Comment author: WrongBot 02 July 2010 07:38:32PM 0 points [-]

This seems to match up with an argument I made against writing oneself into the future, though I think your formulation is more general. I'm certainly quite interested in hearing more on the subject; I think you're headed in a good direction.

Comment author: SilasBarta 03 July 2010 02:06:13AM *  2 points [-]

Thank you much, and I definitely see the similarity with what you posted.

I may indeed be running into the problem of letting "good enough" become the enemy of "at all". I'll try to get these articles up in some presentable form soon.

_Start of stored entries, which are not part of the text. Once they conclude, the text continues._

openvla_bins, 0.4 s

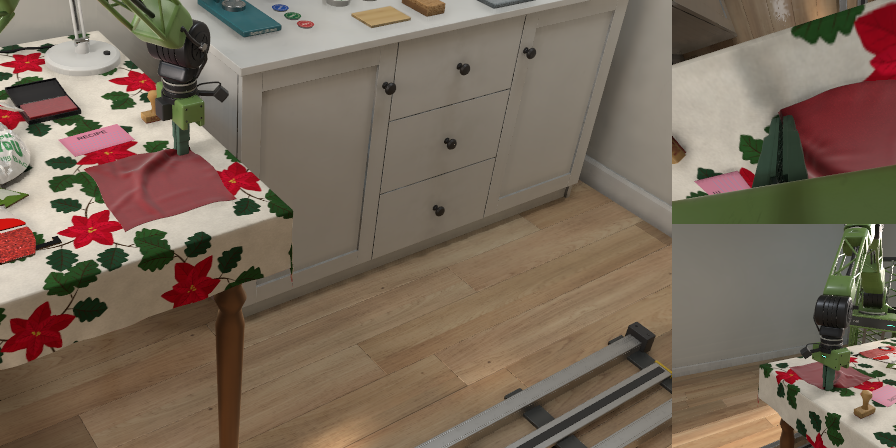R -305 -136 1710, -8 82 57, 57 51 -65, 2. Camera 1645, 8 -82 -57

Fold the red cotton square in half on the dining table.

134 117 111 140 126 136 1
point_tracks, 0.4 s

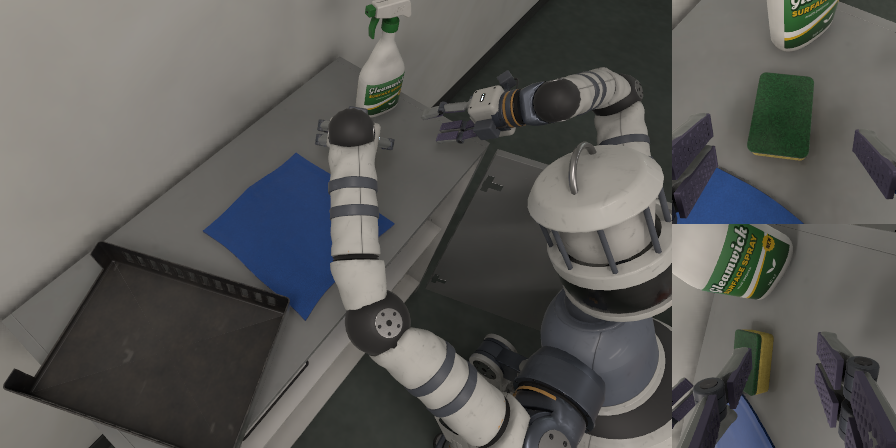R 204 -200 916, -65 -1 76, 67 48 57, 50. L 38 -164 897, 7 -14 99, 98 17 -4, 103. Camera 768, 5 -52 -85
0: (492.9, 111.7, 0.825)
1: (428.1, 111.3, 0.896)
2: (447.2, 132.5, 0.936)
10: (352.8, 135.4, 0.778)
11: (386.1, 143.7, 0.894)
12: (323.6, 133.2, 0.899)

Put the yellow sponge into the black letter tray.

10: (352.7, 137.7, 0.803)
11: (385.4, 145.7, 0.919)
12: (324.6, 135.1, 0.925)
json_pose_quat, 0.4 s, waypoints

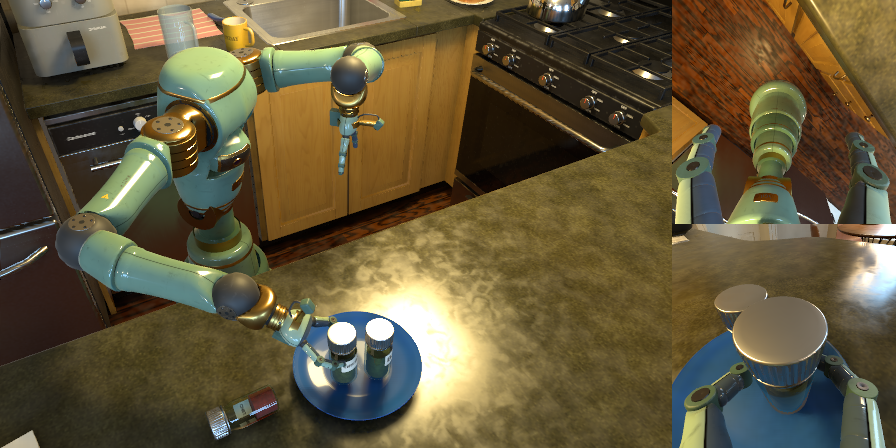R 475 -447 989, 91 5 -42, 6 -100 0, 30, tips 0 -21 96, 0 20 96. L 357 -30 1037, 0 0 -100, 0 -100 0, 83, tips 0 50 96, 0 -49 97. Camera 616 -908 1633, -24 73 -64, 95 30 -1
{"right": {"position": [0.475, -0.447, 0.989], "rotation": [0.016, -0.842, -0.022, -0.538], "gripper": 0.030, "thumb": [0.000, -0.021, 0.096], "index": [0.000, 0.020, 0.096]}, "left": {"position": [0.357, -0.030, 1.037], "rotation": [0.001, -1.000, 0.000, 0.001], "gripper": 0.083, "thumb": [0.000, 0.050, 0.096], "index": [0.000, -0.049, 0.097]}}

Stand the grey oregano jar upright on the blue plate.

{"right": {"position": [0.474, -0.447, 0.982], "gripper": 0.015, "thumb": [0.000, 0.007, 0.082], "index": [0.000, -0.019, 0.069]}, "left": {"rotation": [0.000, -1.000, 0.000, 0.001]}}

Comment author: cousin_it 05 July 2010 01:01:30PM *  1 point [-]

The drafts you've been posting lately are interesting to me, and I'd like to see them fleshed out into top-level posts. I would also suggest adding external material and references to give more context to your thought experiments.

Comment author: SilasBarta 05 July 2010 05:20:22PM *  0 points [-]

Thanks. But that's one of my difficulties. I read a lot of stuff and so these ideas just "come together". I don't even know if there is a source that agrees with this idea. As it stands now, the only sources I believe I'd be able to cite are some of Gary Drescher's discussion of qualia, and the information-theoretic basics of how compression works, and what makes it more or less effective.

Any suggestions (specific suggestions) for how to find the external references that would be relevant to this topic or the other one's I've posted recently?

By the way: I started keeping a list of planned top-level articles on my Wiki page.